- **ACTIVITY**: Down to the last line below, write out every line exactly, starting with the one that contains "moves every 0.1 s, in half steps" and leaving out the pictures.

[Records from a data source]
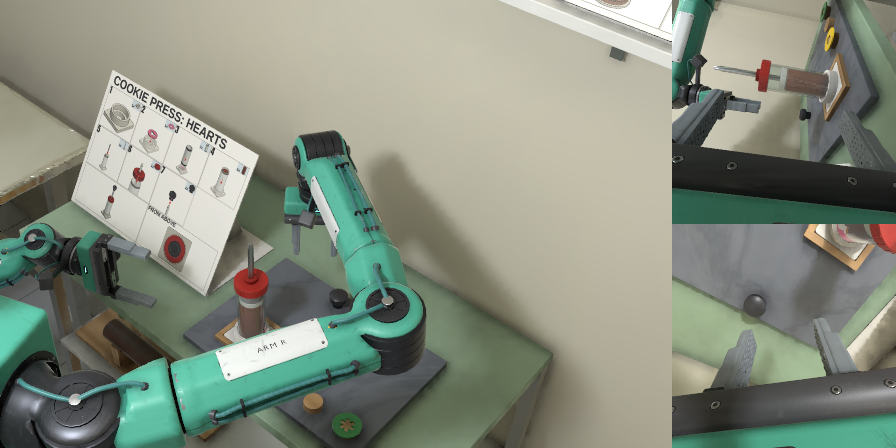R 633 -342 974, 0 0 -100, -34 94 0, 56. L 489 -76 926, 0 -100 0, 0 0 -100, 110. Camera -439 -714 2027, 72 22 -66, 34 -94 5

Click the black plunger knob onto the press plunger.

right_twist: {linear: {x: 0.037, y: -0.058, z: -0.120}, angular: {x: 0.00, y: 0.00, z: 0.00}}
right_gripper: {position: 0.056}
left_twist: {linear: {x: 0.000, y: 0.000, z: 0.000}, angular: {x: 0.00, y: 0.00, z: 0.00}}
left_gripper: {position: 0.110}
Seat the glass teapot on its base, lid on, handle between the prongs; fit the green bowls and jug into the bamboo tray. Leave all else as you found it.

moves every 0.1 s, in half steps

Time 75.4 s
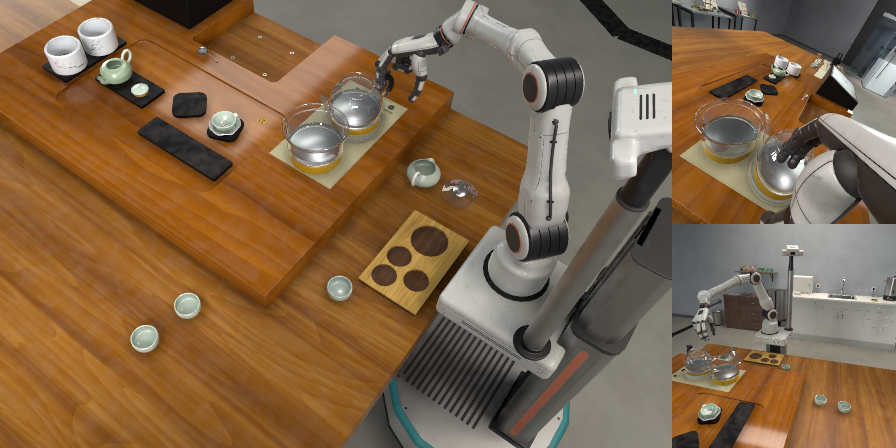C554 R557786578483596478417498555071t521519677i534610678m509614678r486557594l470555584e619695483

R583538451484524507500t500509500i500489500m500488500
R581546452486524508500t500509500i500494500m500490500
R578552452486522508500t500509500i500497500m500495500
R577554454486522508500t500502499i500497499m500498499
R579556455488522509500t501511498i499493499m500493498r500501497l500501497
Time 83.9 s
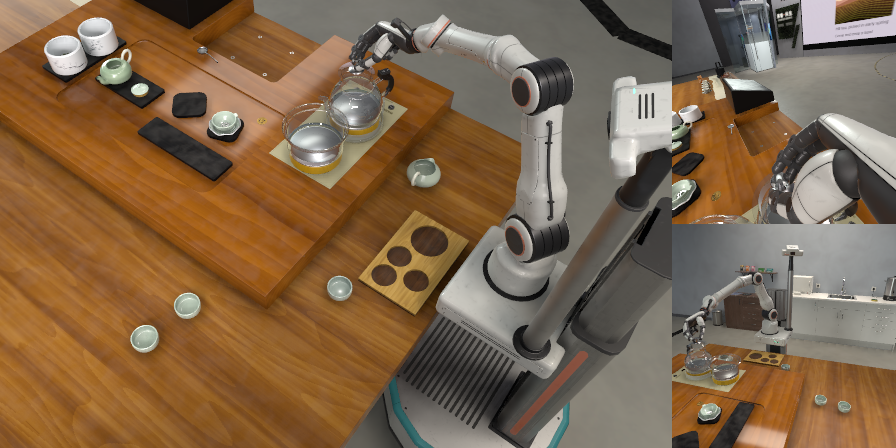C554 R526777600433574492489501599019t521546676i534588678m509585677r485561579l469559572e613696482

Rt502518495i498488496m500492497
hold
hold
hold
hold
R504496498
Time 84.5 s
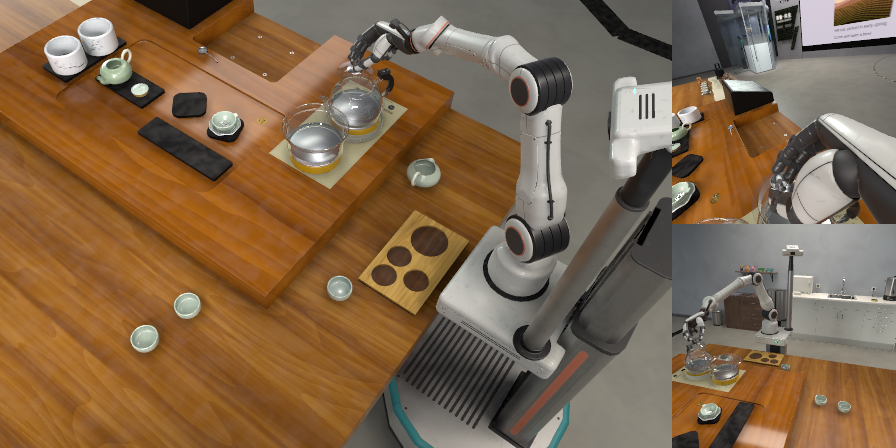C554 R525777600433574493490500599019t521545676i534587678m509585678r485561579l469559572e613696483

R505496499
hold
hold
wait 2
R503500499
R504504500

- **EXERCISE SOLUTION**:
moves every 0.1 s, in half steps

Time 75.4 s
C554 R557786578483596478417498555071t521519677i534610678m509614678r486557594l470555584e619695483

R583538451484524507500t500509500i500489500m500488500
R581546452486524508500t500509500i500494500m500490500
R578552452486522508500t500509500i500497500m500495500
R577554454486522508500t500502499i500497499m500498499
R579556455488522509500t501511498i499493499m500493498r500501497l500501497
Time 83.9 s
C554 R526777600433574492489501599019t521546676i534588678m509585677r485561579l469559572e613696482

Rt502518495i498488496m500492497
hold
hold
hold
hold
R504496498
Time 84.5 s
C554 R525777600433574493490500599019t521545676i534587678m509585678r485561579l469559572e613696483

R505496499
hold
hold
wait 2
R503500499
R504504500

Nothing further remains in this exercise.